Now that we have young children, we don’t do nearly as much vacation planning as we used to (as in, we don’t take as many vacations; not that we fly by the seat of our pants). But when we do vacation planning, the approach is different. I guess you could call it maturity or maybe it’s just an evolution.
- Tag-a-longers: When you’re young and not independent yet (i.e., teenagers), you just follow along whever your parents or guide takes you.
- Beginning Travelers: Then you have some money and can decide where to go. You hit the guidebooks and visit the “Top 10” sites of where ever you’re going.
- Lonely Planet phase: After you realize that tourist attractions are a bit of a farce (ok some are grand). You just want to wander and absorb the atmosphere. Try and avoid the tourist trap restaurants and seek out the authentic culture of the locale.

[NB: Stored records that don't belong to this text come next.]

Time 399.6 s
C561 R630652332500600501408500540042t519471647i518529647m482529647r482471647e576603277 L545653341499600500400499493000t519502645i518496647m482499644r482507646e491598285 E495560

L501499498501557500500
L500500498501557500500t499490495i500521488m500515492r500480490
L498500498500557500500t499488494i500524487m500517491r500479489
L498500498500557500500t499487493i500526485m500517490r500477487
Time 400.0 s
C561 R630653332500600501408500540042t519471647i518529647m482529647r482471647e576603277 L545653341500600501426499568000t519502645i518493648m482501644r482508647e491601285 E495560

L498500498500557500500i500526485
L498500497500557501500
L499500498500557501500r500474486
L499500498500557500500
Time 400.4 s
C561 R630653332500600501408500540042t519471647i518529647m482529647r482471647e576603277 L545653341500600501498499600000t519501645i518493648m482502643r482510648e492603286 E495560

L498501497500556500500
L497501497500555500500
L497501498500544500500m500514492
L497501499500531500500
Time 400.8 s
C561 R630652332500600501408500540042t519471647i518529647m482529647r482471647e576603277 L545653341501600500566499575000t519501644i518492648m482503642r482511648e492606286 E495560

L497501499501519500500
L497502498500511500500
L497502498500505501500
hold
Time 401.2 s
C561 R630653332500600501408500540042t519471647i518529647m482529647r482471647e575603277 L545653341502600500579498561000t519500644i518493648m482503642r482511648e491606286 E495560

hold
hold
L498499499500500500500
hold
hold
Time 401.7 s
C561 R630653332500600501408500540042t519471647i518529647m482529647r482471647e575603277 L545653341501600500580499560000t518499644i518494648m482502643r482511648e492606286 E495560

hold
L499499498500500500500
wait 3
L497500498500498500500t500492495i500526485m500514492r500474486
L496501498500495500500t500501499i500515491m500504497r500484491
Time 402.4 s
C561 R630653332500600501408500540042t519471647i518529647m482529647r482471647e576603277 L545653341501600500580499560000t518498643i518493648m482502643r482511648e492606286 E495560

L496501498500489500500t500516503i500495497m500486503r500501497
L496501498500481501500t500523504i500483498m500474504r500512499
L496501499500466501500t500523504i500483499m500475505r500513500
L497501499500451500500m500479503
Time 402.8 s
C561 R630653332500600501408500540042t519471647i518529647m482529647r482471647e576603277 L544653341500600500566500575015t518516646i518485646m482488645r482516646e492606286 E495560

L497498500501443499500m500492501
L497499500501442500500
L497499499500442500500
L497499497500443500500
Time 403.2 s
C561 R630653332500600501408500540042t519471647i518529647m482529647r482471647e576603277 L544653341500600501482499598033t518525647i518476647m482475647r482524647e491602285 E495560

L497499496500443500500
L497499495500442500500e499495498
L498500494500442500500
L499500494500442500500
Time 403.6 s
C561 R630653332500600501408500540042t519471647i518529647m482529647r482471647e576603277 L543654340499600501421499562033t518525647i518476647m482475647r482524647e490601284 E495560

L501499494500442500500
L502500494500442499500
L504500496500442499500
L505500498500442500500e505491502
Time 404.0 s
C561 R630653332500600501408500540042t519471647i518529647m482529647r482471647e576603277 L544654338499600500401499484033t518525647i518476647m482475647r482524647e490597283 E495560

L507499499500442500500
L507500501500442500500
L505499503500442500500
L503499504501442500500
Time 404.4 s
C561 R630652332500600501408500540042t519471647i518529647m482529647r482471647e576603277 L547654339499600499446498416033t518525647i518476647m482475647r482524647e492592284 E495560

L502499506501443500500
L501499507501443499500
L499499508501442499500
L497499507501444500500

- Pack in as much in as possible: Turns out that places aren’t that different, or at least you can’t spend enough time in a place to discover its intricacies. So let’s just try and see as many different cities as we can. Shotgun approach will find something interesting! Hopefully.
And now, we’re in the next phase where we’ve seen most of the major travel destinations (Paris, Tokyo, etc), the remaining are too difficult/dangerous with kids, we’re not ready to do yet (i.e., Disney), or just not that interested in (Caribbean). The current philosophy is experience-based – what’s something cool or great that we can do and plan a vacation around that. It might even be something from your bucket list.
The experience forms the general structure, but it’s probably a couple of hours/full day type thing. It’s not an entire vacation, so to fill the rest we try and balance between must-see tourist attractions and finding things to do that are unique or distinctive about the region. The latter is the hard part because it’s not a matter of reading Lonely Planet; it has to be something that captures our imagination as well. That actually takes longer as it requires more research and planning to pull that off.
But I guess if you don’t travel as much anymore, it’s worth it!